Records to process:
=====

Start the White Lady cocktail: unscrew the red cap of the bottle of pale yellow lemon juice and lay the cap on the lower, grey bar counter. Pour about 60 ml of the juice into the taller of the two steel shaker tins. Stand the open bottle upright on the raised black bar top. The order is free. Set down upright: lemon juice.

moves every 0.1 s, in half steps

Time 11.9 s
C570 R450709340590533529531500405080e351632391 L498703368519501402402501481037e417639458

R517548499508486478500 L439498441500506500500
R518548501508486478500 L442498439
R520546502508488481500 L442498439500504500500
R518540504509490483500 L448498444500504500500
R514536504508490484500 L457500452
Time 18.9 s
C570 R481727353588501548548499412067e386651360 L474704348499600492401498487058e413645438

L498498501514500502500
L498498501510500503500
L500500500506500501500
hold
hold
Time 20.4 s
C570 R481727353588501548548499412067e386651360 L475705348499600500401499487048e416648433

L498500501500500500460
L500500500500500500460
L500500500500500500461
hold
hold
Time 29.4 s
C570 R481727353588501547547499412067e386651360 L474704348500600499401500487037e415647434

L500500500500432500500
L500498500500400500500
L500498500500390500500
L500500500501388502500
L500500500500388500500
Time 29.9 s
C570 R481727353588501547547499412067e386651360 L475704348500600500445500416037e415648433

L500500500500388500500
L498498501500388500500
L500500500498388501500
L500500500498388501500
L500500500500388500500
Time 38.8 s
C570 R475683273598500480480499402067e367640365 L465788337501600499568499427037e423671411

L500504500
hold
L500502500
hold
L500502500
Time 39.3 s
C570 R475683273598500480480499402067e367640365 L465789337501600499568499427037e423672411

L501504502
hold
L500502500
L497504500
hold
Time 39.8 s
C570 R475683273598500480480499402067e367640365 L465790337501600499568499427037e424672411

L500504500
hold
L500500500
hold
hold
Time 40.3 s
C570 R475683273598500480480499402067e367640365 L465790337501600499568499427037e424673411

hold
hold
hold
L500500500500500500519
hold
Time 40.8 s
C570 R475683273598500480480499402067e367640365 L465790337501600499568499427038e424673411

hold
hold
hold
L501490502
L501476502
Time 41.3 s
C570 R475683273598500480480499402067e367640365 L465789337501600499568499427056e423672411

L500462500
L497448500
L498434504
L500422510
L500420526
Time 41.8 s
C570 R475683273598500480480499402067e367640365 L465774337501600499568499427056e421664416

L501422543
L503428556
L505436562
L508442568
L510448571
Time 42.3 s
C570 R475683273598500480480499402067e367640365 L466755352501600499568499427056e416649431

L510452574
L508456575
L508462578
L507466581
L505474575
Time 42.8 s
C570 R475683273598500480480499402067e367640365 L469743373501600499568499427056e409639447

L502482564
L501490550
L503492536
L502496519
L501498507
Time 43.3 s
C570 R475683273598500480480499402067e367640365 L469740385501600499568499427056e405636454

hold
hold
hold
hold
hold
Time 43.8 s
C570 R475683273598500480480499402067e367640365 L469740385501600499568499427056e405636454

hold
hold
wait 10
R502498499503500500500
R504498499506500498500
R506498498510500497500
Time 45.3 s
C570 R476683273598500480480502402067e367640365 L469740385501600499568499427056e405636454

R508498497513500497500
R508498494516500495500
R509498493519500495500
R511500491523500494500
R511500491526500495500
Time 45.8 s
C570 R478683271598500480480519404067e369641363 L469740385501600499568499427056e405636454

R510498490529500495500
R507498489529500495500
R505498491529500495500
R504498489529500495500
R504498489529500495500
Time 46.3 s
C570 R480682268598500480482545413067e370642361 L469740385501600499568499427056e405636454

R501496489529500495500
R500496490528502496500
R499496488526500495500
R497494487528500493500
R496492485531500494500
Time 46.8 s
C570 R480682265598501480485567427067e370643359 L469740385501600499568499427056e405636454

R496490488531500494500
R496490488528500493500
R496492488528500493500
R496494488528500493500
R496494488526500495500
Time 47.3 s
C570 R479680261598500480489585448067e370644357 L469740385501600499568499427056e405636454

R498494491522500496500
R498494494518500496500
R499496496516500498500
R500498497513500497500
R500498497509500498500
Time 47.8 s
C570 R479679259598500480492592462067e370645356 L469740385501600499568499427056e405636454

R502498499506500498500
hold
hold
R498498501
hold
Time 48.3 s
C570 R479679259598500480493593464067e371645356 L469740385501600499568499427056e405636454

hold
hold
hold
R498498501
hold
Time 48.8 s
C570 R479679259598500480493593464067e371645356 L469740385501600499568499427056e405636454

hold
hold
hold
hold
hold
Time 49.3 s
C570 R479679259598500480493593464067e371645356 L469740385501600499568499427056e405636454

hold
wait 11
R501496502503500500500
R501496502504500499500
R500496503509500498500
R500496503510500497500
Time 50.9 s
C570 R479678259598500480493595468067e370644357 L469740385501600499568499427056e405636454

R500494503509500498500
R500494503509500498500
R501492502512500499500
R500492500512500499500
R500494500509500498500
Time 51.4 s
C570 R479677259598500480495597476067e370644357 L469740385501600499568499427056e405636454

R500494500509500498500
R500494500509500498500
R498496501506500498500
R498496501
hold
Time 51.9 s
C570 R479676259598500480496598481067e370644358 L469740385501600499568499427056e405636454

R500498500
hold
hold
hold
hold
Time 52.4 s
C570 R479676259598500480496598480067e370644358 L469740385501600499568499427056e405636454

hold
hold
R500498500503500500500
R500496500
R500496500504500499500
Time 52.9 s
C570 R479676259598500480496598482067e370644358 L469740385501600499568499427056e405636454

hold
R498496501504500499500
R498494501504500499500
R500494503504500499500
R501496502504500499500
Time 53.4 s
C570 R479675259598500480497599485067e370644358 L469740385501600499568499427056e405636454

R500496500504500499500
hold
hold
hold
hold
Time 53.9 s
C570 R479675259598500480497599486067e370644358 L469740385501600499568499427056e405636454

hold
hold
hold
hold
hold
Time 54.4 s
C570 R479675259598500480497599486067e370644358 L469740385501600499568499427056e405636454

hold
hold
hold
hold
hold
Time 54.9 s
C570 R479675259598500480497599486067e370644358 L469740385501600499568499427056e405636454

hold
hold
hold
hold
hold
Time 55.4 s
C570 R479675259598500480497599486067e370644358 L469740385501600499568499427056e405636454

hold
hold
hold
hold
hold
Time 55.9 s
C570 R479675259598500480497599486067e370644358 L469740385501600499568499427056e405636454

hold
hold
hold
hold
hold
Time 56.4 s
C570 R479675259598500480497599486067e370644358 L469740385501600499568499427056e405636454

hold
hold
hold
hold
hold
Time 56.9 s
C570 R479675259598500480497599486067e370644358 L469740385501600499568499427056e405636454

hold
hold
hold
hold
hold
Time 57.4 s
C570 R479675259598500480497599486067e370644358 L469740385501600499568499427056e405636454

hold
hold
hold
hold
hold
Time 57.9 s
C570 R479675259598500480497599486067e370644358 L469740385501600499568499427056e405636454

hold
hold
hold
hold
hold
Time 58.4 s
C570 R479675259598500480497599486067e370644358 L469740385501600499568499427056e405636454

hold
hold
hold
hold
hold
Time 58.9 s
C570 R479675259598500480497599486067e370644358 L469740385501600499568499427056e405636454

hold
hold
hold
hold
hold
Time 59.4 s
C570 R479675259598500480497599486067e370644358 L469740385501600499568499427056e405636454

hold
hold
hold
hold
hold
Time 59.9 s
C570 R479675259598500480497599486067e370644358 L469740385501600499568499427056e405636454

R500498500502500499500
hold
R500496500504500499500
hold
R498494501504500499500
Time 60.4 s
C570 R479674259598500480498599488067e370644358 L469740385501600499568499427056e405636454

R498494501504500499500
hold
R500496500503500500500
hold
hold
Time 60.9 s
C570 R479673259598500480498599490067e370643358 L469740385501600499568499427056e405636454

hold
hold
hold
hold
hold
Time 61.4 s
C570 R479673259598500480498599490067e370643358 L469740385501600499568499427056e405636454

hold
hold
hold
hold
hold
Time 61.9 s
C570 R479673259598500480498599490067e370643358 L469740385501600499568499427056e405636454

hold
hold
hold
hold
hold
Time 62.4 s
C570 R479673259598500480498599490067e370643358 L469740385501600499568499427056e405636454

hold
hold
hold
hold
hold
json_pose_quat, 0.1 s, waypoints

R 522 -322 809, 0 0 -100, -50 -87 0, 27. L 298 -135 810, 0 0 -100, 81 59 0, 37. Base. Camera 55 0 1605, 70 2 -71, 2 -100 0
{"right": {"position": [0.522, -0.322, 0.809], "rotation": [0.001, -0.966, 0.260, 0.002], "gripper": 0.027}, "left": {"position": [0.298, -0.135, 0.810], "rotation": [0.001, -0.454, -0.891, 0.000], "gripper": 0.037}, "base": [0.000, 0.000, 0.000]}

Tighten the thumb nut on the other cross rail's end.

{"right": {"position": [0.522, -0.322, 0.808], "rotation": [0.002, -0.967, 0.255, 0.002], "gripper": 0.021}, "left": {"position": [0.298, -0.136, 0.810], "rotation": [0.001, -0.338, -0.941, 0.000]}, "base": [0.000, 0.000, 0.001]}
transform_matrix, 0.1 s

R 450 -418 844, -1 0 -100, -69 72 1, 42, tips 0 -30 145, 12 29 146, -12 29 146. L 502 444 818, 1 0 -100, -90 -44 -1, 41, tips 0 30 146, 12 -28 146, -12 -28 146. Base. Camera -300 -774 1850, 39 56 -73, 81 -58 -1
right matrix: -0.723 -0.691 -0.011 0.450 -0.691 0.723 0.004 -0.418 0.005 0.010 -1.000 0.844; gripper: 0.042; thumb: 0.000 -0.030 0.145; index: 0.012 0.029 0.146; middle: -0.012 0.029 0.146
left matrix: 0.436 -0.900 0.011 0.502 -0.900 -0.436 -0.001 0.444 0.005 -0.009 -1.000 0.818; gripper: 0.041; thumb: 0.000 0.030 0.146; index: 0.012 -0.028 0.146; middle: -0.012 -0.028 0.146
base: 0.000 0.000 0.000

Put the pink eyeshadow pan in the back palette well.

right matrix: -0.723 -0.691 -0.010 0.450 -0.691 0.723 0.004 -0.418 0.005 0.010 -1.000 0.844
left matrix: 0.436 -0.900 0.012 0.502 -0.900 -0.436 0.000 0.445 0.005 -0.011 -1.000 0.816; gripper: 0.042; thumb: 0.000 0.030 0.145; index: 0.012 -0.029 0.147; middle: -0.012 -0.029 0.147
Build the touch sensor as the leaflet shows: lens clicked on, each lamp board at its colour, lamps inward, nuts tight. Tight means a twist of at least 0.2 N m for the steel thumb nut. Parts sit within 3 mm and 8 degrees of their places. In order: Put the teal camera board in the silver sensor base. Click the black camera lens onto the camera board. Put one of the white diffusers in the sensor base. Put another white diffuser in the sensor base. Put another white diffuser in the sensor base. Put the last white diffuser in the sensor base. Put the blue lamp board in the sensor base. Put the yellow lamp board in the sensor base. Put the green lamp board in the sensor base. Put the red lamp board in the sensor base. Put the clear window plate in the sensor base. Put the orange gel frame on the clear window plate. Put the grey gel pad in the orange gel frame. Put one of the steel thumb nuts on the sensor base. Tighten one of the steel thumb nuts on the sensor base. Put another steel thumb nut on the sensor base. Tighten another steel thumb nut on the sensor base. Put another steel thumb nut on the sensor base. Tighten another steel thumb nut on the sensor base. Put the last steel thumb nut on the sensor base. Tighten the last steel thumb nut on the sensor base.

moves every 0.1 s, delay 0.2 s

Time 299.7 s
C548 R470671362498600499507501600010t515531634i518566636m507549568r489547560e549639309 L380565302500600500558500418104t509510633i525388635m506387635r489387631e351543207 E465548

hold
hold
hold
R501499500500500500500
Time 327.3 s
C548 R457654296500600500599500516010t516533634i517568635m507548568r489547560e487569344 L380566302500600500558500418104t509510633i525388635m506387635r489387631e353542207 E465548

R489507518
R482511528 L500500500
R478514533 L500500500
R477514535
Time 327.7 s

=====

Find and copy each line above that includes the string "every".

moves every 0.1 s, in half steps
moves every 0.1 s, delay 0.2 s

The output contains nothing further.